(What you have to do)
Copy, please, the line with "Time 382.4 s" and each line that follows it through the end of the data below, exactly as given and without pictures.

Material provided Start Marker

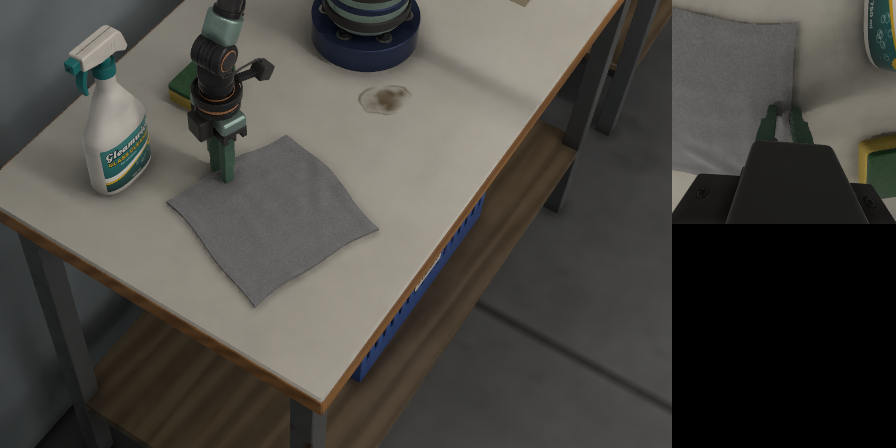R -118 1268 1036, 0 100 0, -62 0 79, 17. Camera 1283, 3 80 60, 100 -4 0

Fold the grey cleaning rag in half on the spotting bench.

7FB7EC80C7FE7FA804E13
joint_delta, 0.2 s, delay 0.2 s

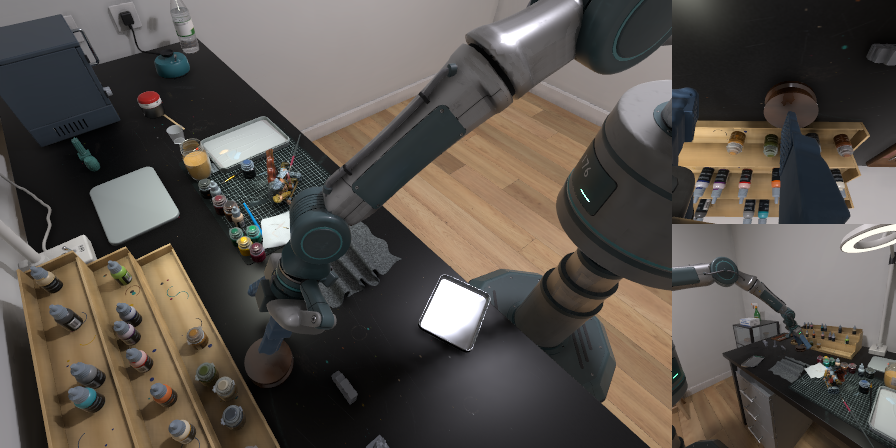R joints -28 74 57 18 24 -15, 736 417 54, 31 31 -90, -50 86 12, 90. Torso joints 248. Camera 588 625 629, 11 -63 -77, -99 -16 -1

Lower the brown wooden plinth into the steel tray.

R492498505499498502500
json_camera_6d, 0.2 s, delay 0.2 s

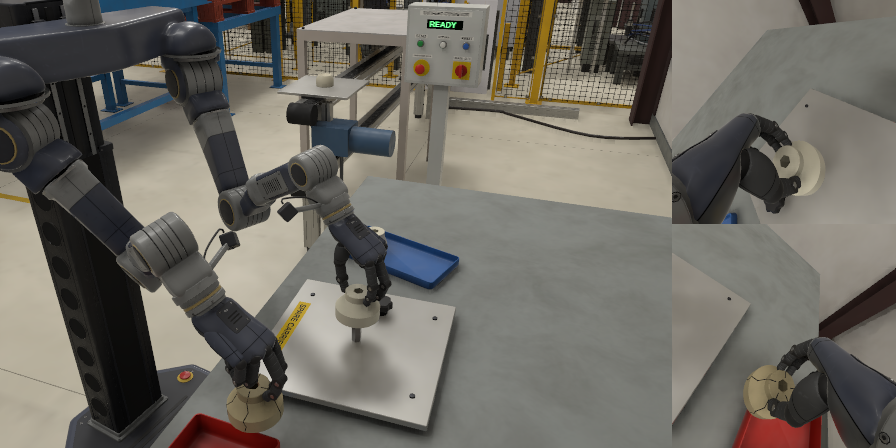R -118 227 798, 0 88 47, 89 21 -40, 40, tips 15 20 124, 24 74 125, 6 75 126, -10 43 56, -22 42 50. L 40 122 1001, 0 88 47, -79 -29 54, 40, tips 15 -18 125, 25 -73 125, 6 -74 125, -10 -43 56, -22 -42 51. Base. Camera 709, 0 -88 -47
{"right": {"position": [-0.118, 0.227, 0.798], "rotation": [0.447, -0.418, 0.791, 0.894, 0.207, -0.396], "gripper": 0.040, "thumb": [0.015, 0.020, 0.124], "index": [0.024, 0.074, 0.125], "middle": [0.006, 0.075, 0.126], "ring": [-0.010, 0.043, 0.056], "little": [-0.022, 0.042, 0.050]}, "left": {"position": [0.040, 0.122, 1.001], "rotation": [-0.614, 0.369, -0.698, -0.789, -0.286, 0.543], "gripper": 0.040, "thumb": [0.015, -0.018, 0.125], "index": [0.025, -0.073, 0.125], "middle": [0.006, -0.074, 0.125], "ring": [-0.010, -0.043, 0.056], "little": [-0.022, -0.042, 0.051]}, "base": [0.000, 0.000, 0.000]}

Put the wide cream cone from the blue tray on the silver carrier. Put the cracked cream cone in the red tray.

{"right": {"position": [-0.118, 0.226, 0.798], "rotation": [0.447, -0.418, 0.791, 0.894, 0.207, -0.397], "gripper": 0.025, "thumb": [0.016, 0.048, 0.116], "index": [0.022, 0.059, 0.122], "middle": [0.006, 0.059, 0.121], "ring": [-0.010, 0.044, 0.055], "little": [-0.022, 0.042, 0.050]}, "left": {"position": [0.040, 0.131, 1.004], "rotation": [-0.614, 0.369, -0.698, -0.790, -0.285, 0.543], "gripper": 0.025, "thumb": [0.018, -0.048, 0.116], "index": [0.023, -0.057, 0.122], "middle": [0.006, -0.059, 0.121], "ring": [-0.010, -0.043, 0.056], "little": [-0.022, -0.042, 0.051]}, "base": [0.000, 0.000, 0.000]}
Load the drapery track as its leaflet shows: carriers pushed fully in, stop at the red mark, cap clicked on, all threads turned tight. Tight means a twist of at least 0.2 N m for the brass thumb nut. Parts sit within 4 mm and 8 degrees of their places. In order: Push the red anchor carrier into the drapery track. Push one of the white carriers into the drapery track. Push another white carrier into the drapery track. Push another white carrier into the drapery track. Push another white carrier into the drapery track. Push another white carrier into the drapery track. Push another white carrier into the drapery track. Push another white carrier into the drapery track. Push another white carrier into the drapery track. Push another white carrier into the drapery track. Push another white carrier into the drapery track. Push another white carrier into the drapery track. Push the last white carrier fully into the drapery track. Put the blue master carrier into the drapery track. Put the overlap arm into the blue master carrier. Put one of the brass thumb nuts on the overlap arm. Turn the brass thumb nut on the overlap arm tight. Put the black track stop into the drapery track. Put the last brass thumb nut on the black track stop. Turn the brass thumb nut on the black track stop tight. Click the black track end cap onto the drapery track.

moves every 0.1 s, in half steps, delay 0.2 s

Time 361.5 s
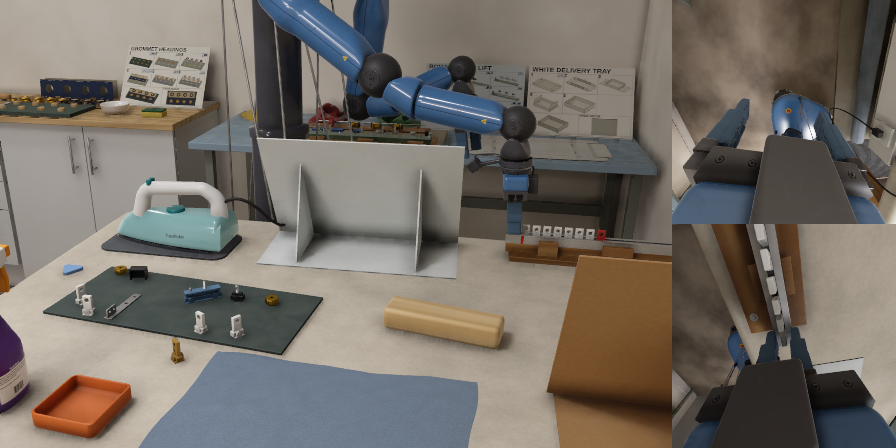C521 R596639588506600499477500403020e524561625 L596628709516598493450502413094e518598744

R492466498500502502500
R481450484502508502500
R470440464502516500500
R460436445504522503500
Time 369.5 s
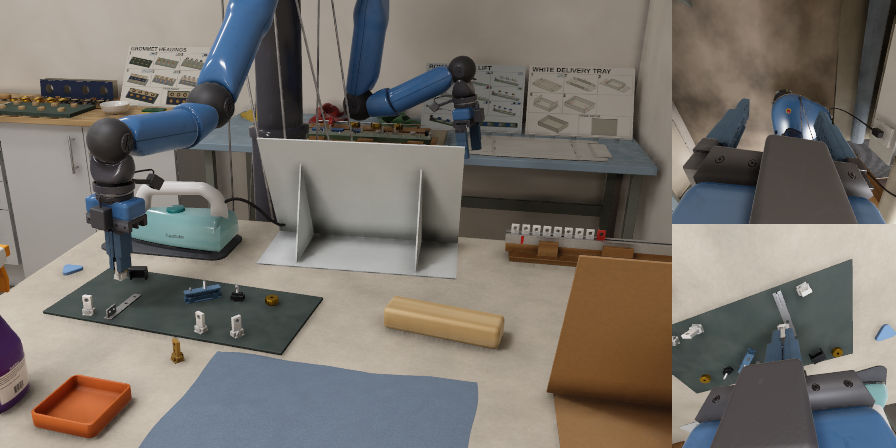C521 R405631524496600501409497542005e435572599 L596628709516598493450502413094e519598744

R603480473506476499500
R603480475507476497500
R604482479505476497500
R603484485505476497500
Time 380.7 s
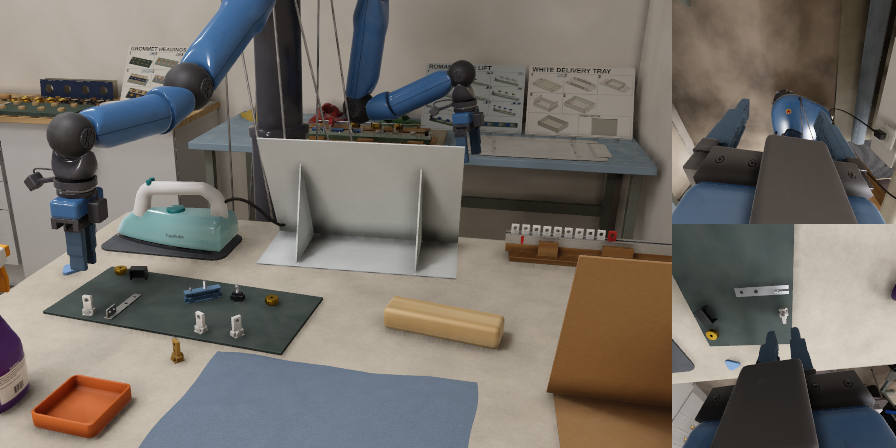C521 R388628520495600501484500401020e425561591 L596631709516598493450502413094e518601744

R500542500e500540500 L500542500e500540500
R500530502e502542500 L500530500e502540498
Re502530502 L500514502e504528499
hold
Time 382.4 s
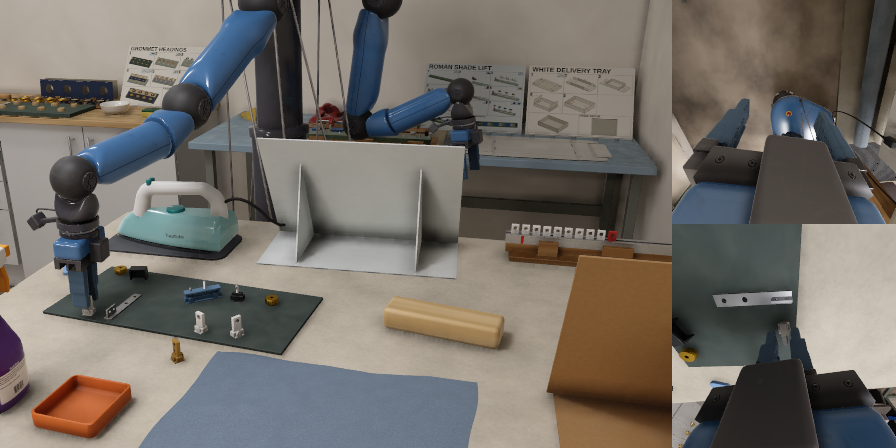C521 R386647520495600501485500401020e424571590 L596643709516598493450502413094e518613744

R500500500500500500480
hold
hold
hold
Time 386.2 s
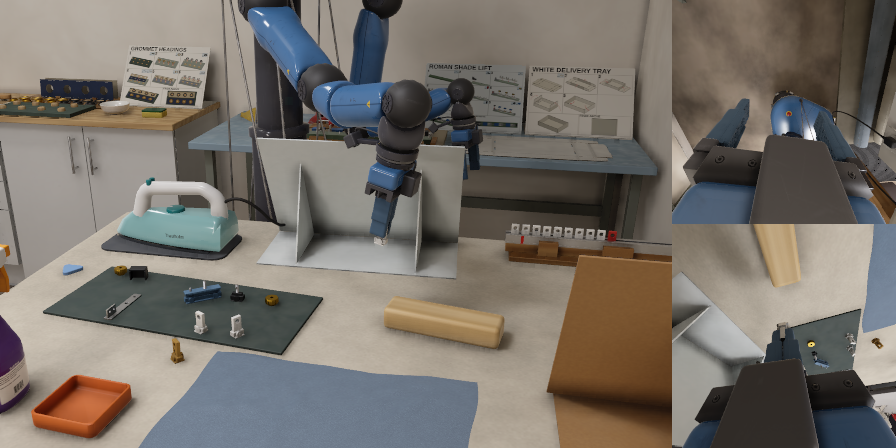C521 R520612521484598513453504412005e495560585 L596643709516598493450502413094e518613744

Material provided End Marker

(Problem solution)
Time 382.4 s
C521 R386647520495600501485500401020e424571590 L596643709516598493450502413094e518613744

R500500500500500500480
hold
hold
hold
Time 386.2 s
C521 R520612521484598513453504412005e495560585 L596643709516598493450502413094e518613744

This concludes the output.